CAD The Canadian economic calendar is somewhat busy this coming week, featuring inflation data on Friday. Monday starts the week’s highlights off with Foreign Securities Purchases (9.78B), while Wednesday offers Manufacturing Sales (0.80%). Friday’s important data then concludes the week with CPI (0.00%), Core Retail Sales (0.40%), Common CPI (last 1.30%), Median CPI (last 1.50%), Retail Sales (0.50%) and the Trimmed CPI (last 1.20%). Resistance for USD/CAD is seen at 1.2822/59, 1.2763 and 1.2654, while support shows at 1.2563, 1.2362 and 1.2127.

EUR The Eurozone economic calendar is rather peaceful this coming week, only featuring Final CPI (1.30%) on Monday; the German ZEW Economic Sentiment survey (17.6) on Tuesday; and the ECB’s Minimum Bid Rate Decision (unchanged at 0.00%) and the ECB Press Conference on Thursday. Resistance for EUR/USD is seen at 1.1714, 1.1616 and 1.1489/94, with support showing at 1.1312/1.1445, 1.1209/99 and 1.1109/66.

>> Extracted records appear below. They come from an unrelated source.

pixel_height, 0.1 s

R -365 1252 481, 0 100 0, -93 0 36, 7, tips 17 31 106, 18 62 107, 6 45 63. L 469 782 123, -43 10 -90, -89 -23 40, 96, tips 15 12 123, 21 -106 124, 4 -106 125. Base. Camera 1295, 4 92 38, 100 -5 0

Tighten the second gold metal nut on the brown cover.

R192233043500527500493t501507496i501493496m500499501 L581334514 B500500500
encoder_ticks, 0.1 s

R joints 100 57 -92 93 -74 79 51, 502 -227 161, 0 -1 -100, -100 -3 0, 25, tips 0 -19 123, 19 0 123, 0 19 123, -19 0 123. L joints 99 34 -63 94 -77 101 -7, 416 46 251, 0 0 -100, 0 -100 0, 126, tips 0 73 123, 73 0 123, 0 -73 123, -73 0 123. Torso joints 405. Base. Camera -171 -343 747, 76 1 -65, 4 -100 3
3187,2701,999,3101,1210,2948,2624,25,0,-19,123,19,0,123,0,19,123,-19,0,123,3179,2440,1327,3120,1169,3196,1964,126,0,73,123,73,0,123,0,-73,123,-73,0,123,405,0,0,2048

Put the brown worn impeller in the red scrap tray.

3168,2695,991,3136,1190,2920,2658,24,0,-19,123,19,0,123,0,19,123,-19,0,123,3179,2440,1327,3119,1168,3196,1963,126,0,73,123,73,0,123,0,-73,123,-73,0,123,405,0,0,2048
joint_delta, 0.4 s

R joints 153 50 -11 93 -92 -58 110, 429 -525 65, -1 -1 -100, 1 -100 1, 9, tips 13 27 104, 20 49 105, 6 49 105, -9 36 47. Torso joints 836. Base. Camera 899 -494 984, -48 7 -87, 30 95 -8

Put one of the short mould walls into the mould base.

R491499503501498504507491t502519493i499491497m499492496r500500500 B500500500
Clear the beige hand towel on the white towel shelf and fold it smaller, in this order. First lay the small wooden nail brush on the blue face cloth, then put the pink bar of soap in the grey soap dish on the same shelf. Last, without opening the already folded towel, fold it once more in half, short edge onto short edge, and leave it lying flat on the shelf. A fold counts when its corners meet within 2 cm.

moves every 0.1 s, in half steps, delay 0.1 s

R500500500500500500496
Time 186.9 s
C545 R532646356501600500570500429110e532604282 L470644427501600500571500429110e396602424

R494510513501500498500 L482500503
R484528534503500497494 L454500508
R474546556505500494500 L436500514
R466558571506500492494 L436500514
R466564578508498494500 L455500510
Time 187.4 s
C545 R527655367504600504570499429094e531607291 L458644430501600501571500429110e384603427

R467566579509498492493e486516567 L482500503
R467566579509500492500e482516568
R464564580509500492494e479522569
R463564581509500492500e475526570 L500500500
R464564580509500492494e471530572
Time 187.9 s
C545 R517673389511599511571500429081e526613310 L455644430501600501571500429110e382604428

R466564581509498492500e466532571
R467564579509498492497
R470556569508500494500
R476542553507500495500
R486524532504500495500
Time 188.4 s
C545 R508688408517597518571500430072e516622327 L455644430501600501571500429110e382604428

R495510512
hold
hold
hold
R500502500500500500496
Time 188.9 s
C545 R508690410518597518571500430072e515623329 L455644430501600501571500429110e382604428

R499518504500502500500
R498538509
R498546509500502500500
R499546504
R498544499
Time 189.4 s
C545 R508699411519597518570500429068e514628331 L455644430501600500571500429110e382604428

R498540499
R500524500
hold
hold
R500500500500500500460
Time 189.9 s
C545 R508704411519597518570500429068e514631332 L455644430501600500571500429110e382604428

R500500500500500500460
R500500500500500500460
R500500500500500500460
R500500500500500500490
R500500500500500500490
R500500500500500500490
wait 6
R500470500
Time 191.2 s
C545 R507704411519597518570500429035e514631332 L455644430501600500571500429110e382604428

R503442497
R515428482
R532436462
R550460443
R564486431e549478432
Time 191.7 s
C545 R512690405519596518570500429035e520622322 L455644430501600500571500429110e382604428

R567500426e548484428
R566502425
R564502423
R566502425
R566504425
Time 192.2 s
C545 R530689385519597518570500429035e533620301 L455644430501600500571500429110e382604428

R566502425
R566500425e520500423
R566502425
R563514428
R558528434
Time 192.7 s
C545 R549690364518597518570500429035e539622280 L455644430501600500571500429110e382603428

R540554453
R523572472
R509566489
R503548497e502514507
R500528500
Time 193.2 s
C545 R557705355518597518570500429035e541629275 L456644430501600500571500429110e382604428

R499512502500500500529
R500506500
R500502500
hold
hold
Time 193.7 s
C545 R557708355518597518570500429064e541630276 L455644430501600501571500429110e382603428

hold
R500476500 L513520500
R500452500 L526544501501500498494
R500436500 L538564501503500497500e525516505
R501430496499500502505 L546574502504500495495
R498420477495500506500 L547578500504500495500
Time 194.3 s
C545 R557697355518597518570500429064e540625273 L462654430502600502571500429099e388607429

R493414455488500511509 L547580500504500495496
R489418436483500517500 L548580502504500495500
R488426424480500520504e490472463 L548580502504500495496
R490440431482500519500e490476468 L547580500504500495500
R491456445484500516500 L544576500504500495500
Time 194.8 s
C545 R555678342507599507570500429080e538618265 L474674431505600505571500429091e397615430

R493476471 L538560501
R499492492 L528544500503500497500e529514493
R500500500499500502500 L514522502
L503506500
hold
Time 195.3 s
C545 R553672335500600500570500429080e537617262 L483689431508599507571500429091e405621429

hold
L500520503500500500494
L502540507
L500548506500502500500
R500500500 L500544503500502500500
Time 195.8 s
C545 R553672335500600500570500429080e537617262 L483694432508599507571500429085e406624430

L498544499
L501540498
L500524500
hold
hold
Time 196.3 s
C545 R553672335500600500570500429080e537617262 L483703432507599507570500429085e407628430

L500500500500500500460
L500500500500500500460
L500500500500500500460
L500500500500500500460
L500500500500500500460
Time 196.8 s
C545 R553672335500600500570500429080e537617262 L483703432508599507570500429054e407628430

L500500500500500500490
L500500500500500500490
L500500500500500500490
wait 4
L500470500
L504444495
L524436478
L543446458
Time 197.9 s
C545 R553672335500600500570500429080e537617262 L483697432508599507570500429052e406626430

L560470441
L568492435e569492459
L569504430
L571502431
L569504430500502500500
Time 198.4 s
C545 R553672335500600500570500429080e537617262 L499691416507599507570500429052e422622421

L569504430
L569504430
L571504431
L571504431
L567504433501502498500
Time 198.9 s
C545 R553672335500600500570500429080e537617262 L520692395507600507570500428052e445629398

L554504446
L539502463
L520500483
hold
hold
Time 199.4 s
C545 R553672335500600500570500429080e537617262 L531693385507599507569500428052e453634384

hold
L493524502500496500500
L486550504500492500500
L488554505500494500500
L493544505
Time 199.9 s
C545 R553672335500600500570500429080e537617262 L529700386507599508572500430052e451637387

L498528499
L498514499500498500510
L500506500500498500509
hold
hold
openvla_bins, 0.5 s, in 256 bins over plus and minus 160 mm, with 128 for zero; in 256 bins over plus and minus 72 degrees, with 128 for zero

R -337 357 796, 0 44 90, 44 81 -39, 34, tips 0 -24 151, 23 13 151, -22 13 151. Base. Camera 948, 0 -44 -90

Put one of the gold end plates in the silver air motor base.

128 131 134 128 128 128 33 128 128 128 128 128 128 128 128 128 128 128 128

GBP The UK economic calendar is somewhat busy this coming week, featuring inflation data on Tuesday. Tuesday starts the week’s highlights off with CPI (2.90%), PPI Input (-0.80%), RPI (3.60%) and a speech by BOE Governor Carney, and Thursday’s key events include Retail Sales (0.30%). Friday’s important data then concludes the week with Public Sector Net Borrowing (4.3B). Resistance to the topside for GBP/USD shows at 1.3371, 1.3279 and 1.3093/1.3120, while support for the pair is expected at 1.2976/1.3057, 1.2768/1.2899 and 1.2690.

JPY The Japanese economic calendar is quite sparse this coming week, only featuring the BOJ’s Monetary Policy Statement, the BOJ Outlook Report, the BOJ Policy Rate (unchanged at -0.10%) and the BOJ Press Conference on Thursday. Also Monday is a Japanese Bank Holiday. Resistance for USD/JPY currently shows up at 115.30/61, 114.17/95 and 112.92/113.79, with support indicated at 111.41/112.25, 110.08/111.12 and 109.74.

NZD The New Zealand economic calendar is light this coming week, only featuring CPI (0.20%) on Monday and the GDT Price Index (last -0.40%) on Tuesday. The chart for NZD/USD shows resistance at 0.7608/17, 0.7402/84 and 0.7364/75. On the downside, technical support is expected at 0.7297/0.7344, 0.6817/0.7246 and 0.6674/0.6738.

USD The U.S. economic calendar is quite busy this coming week, featuring housing market data on Wednesday. Monday starts the week’s highlights off with the Empire State Manufacturing Index (15.2), and Tuesday’s key events include Import Prices (-0.20%). Wednesday then offers Building Permits (1.20M), Housing Starts (1.16M) and Crude Oil Inventories (last -7.6M); while Thursday features Weekly Initial Jobless Claims (245K) and the Philly Fed Manufacturing Index (23.8) that conclude the week’s highlights.